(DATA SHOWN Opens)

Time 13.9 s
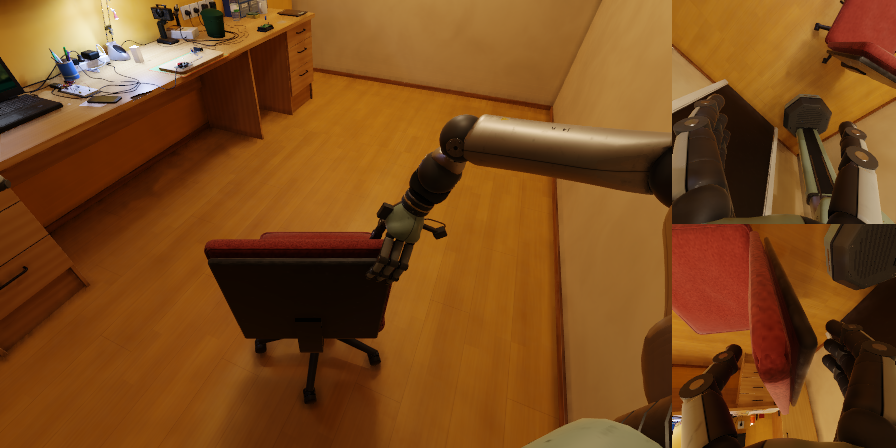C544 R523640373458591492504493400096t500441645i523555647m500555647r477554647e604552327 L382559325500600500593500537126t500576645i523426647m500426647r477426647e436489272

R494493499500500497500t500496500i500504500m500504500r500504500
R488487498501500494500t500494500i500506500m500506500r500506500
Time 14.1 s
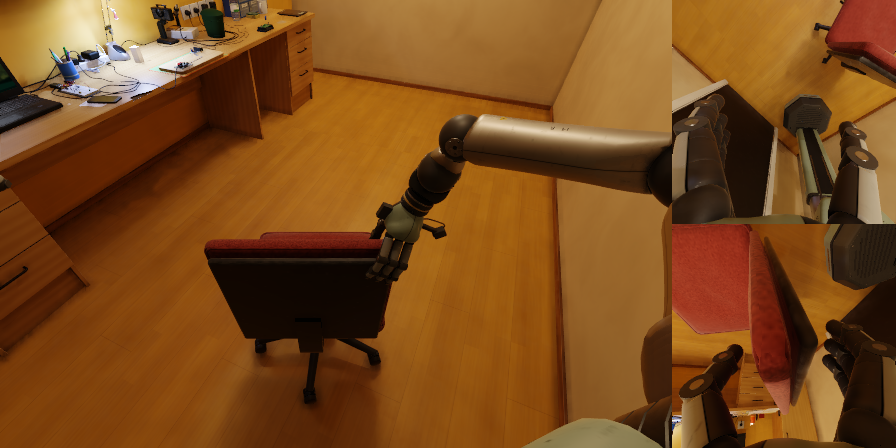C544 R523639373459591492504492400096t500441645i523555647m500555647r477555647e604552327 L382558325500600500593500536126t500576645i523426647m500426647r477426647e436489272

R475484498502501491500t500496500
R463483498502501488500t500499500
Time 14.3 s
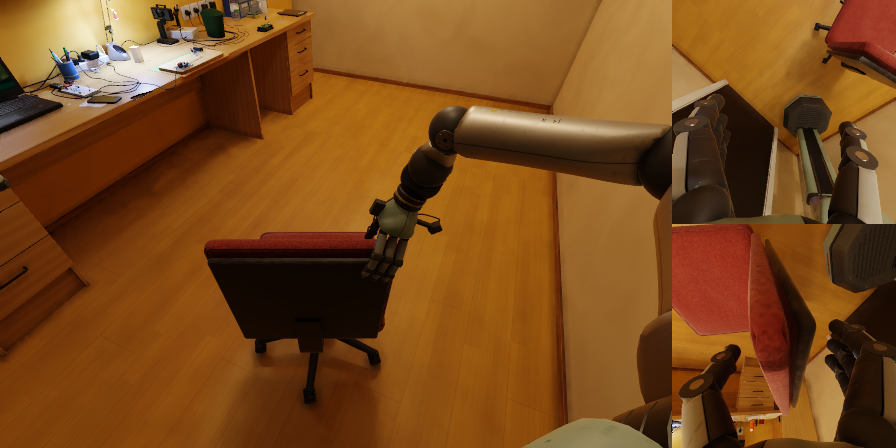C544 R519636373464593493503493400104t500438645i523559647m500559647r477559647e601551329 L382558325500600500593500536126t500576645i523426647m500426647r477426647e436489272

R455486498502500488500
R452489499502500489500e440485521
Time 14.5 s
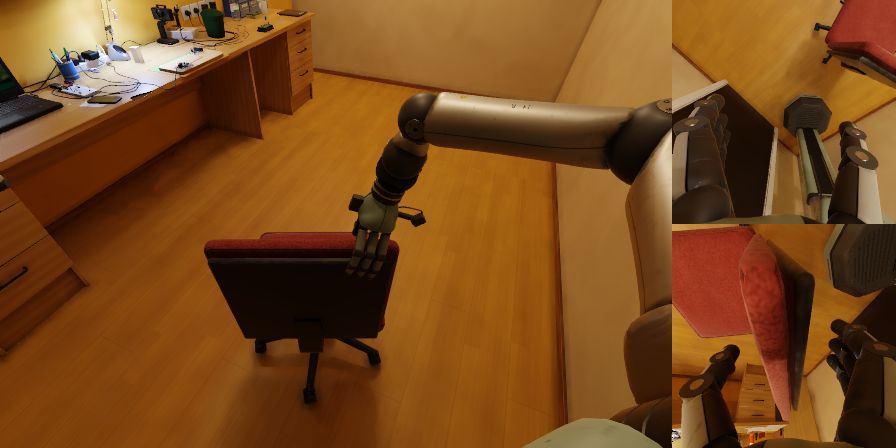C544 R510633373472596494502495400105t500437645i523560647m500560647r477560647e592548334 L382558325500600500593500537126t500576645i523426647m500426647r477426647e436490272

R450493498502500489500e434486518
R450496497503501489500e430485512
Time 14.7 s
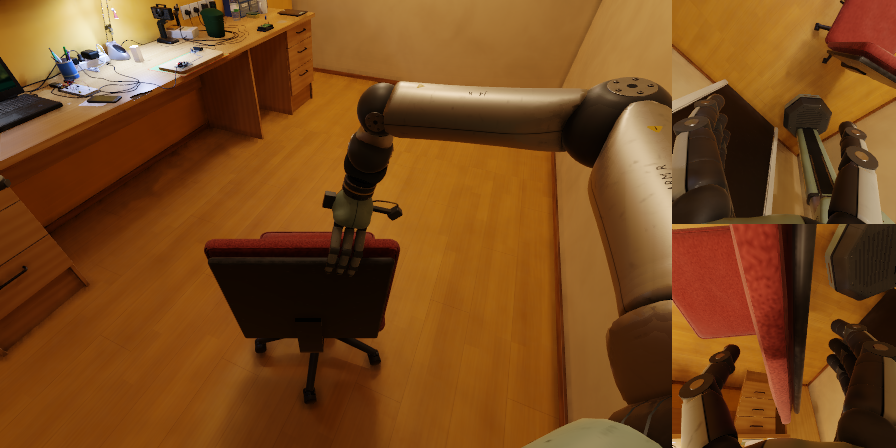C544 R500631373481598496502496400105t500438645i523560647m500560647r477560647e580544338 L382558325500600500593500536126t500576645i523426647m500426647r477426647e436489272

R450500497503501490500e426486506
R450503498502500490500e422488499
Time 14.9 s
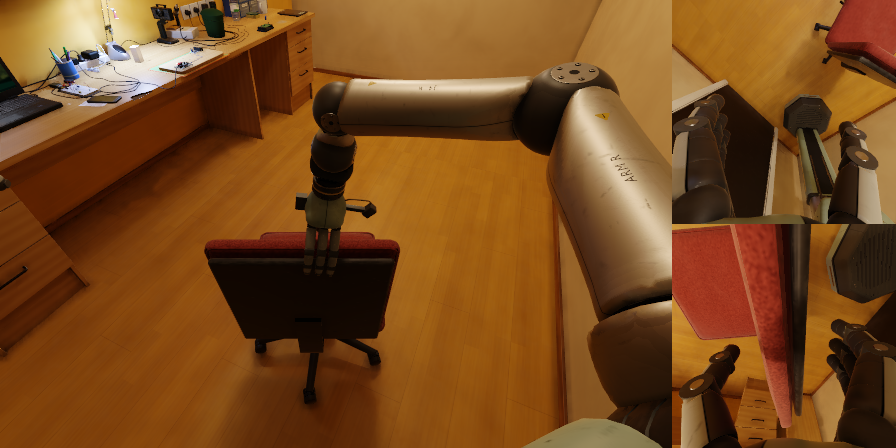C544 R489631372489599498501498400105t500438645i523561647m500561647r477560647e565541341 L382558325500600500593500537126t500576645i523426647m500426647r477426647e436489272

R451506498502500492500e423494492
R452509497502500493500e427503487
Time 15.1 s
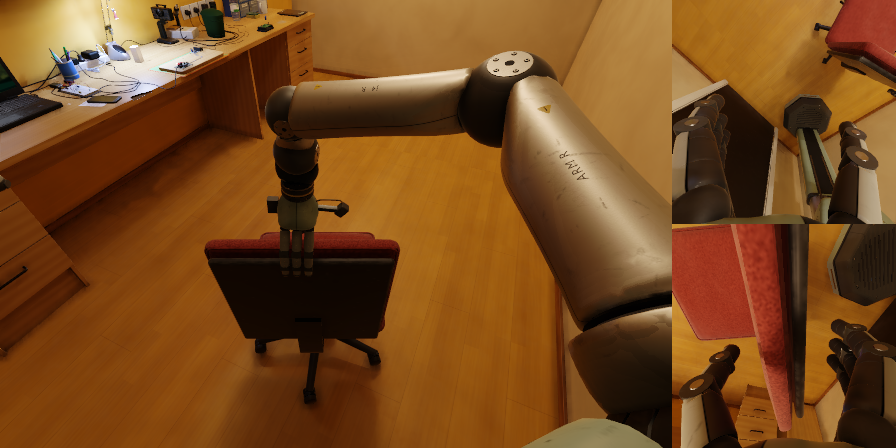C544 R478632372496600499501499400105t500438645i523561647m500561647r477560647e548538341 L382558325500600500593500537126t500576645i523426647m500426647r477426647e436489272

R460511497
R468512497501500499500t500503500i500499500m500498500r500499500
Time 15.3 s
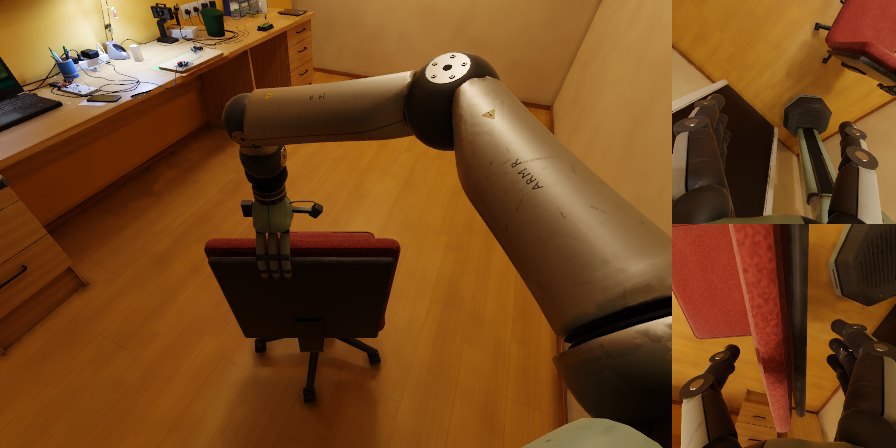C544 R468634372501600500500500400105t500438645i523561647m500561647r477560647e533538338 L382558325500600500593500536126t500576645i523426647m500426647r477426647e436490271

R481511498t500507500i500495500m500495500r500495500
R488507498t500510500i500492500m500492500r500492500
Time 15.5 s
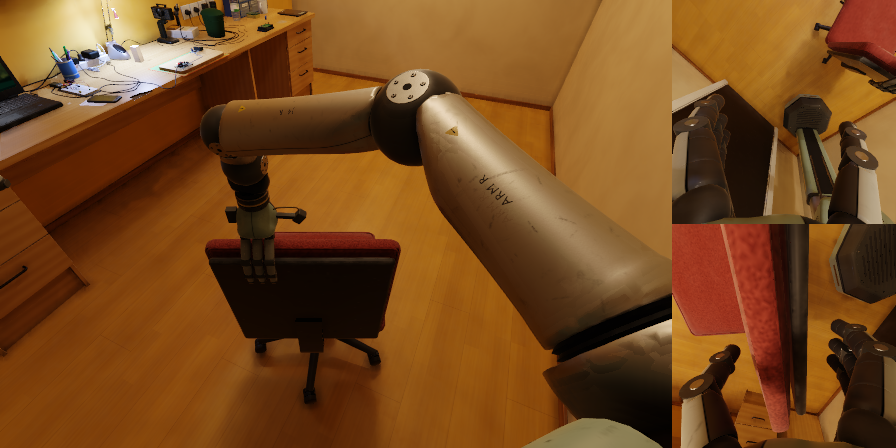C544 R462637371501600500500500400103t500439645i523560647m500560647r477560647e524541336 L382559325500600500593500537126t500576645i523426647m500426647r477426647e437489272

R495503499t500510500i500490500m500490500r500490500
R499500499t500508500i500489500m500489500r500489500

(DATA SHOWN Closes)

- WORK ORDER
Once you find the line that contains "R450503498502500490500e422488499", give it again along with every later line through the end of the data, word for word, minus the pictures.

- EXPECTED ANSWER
R450503498502500490500e422488499
Time 14.9 s
C544 R489631372489599498501498400105t500438645i523561647m500561647r477560647e565541341 L382558325500600500593500537126t500576645i523426647m500426647r477426647e436489272

R451506498502500492500e423494492
R452509497502500493500e427503487
Time 15.1 s
C544 R478632372496600499501499400105t500438645i523561647m500561647r477560647e548538341 L382558325500600500593500537126t500576645i523426647m500426647r477426647e436489272

R460511497
R468512497501500499500t500503500i500499500m500498500r500499500
Time 15.3 s
C544 R468634372501600500500500400105t500438645i523561647m500561647r477560647e533538338 L382558325500600500593500536126t500576645i523426647m500426647r477426647e436490271

R481511498t500507500i500495500m500495500r500495500
R488507498t500510500i500492500m500492500r500492500
Time 15.5 s
C544 R462637371501600500500500400103t500439645i523560647m500560647r477560647e524541336 L382559325500600500593500537126t500576645i523426647m500426647r477426647e437489272

R495503499t500510500i500490500m500490500r500490500
R499500499t500508500i500489500m500489500r500489500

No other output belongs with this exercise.